Gene selection is a process of natural evolution. We amplified the coding region of the o213 gene in 65 materials and found a 3-bp AGC deletion in temperate inbred lines but not in tropical inbred lines. Our results found that temperate inbred lines with 3-bp deletion have four genotypes (Fig. 4B). Then, we explored the transmembrane domains and protein structures of the four genotypes, with ZmYSL2 as a control. We found that the 3-bp deletion in the 4 genotypes was not in the transmembrane domain (Fig. S5). However, we found that genotype 1 is a type of protein structure, and genotypes 2, 3, and 4 are a type of protein structure, compared with the protein structure of ZmYSL2 (Fig. S6). We speculate that the 3-bp deletion may not affect the protein function of O213, and other amino acid mutations may cause the difference in the protein structure of the four genotypes. We performed genotype analysis on temperate materials with a 3-bp deletion and found that genotype 1 has higher lysine content, glutamic acid content, and oil content than genotypes 2, 3, and 4. Currently, molecular markers have been widely used in molecular breeding. In quality protein maize breeding, o2 was used as a molecular marker transferred to two early-maturing inbred lines. Early-maturing QPM and Vivek QPM were produced through hybridization, and their tryptophan contents increased by 30% and 40%, respectively (Gupta et al. 2009). In addition, molecular markers can screen for alleles (Chen et al. 2010) and restorer lines that are highly resistant to bacterial blight (Deng et al. 2007). Therefore, our results reveal that genotype 1 with 3-bp deletion is conducive to molecular marker-assisted selection (MAS) breeding (Zhang et al. 2005).

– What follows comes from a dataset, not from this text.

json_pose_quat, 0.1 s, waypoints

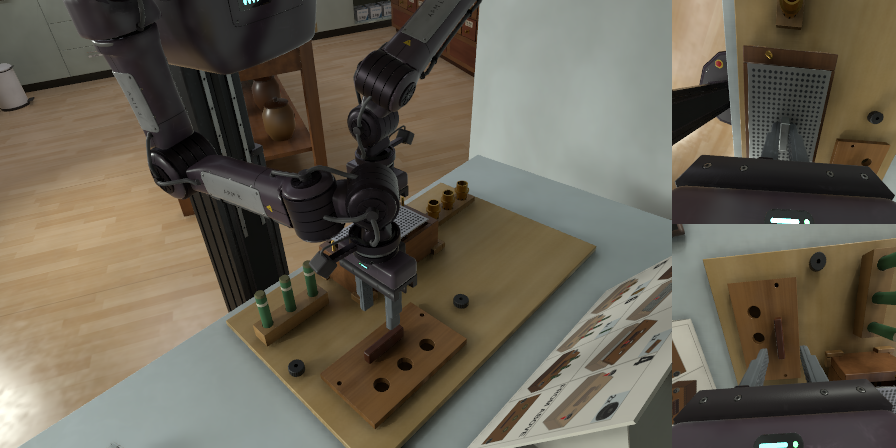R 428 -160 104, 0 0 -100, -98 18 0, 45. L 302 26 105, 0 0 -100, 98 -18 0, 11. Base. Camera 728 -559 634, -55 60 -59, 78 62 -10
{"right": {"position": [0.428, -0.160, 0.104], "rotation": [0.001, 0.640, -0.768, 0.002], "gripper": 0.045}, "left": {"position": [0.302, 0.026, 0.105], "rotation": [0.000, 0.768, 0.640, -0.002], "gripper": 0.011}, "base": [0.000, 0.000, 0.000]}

Many genes play a role in the kernel filling stage (Jin et al. 2013). Transcriptome sequencing showed that DEGs were mainly involved in nutritional metabolism, hormone synthesis, and zinc II ion transport (Fig. 6E). Our results found that the expression levels of differentially expressed genes related to nutrient metabolism and the contents of biochemical indicators had the same trend. Therefore, we speculate that the kernel quality of the o213 mutant may be regulated by the expression of genes related to kernel development. In addition, zinc is mainly stored in maize kernels and combined with phytic acid in endosperm protein bodies (Mazzolini et al. 1985). Zinc binds tightly with phytic acid to form a stable protein-zinc-phytic acid complex. When seeds germinate, the phytic acid is rapidly hydrolyzed by phytase, releasing zinc for plant growth and development. We speculate that the zinc-related transporter gene in the endosperm may promote the transportation of zinc from the endosperm to the embryo during zinc transport. As the zinc concentration in the seeds and embryos in the o213 mutant is significantly reduced, an insufficient zinc supply during seed germination may affect the plants’ growth and development.